If, at the request of the customer, packaging deviating from the standard is provided, this will be charged at cost.
If the goods are dispatched on pallets, these will be charged; if the pallets are returned carriage paid and in undamaged condition to a factory or distribution centre of ELP, they will be reimbursed by credit note. If ELP declares itself prepared to collect undamaged pallets from the customer in exceptional cases, the customer shall bear the transport costs incurred by ELP as a result; ELP expressly reserves the right to collect pallets, if necessary separately from the delivery of goods, or to have them collected by third parties.
Complaints due to transport damage must be made by the customer directly to the transport company with a copy to ELP within the applicable time limits.
Unless otherwise agreed in individual cases, the customer shall be responsible for compliance with statutory and official regulations on import, transport, storage and use of the goods.

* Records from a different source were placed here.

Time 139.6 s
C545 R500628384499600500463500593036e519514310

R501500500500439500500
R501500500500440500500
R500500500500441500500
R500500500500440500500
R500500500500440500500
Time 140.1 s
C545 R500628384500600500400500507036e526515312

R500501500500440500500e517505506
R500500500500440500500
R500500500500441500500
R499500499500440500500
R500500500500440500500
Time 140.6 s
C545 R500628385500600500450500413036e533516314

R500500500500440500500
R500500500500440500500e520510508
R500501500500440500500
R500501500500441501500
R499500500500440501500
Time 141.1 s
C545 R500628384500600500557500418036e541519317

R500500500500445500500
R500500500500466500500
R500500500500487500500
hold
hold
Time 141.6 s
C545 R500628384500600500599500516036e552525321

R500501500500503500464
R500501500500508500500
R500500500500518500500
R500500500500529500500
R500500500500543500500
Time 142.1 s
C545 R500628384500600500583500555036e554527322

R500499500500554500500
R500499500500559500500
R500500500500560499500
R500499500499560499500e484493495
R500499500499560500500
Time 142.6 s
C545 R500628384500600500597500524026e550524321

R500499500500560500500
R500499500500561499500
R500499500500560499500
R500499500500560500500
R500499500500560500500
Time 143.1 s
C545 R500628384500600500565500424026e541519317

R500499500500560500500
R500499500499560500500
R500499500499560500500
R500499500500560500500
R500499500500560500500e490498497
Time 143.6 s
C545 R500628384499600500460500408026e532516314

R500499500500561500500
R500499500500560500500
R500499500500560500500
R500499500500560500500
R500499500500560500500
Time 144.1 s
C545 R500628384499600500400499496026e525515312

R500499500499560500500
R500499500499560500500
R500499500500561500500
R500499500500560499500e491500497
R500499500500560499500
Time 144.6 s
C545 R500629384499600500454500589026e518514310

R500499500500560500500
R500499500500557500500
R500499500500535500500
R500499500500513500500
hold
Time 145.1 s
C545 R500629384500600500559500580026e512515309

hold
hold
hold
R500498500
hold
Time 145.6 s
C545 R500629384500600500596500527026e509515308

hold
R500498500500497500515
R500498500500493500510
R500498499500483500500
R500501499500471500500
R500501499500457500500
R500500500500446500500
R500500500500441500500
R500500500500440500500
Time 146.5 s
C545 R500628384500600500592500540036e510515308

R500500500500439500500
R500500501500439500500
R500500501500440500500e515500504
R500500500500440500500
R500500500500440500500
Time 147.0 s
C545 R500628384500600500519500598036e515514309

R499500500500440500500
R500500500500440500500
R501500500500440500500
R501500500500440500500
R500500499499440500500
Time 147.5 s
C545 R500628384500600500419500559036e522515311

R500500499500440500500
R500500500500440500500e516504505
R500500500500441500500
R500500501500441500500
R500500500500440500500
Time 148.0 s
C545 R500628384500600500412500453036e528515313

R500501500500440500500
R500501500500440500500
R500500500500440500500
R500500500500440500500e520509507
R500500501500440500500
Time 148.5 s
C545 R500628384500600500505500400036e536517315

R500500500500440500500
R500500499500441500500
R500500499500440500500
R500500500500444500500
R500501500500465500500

6. Duties of the customer / Securing the reservation of title
The delivered goods remain the property of ELP until full payment of the purchase price and all other present or future claims to which ELP is entitled against the customer from the business relationship. The inclusion of the purchase price claim against the buyer in a current account and the recognition of a balance shall not affect the reservation of title.
The customer is obliged to treat the purchased item with care until complete acquisition of ownership; in particular, he is obliged to insure it sufficiently at his own expense against loss, damage and destruction, such as against fire, water and theft, at replacement value. The customer hereby assigns his claims from the insurance contracts to ELP.
The ELP hereby accepts this assignment.
The customer may neither pledge the goods, which are the property of ELP, nor assign them by way of security. However, he is entitled to resell the delivered goods in the normal course of business in accordance with the following provisions. The above-mentioned right does not apply if the buyer has assigned or pledged the claim against his contractual partner arising from the resale of the goods - in each case effectively - to a third party in advance or has agreed a prohibition of assignment with him.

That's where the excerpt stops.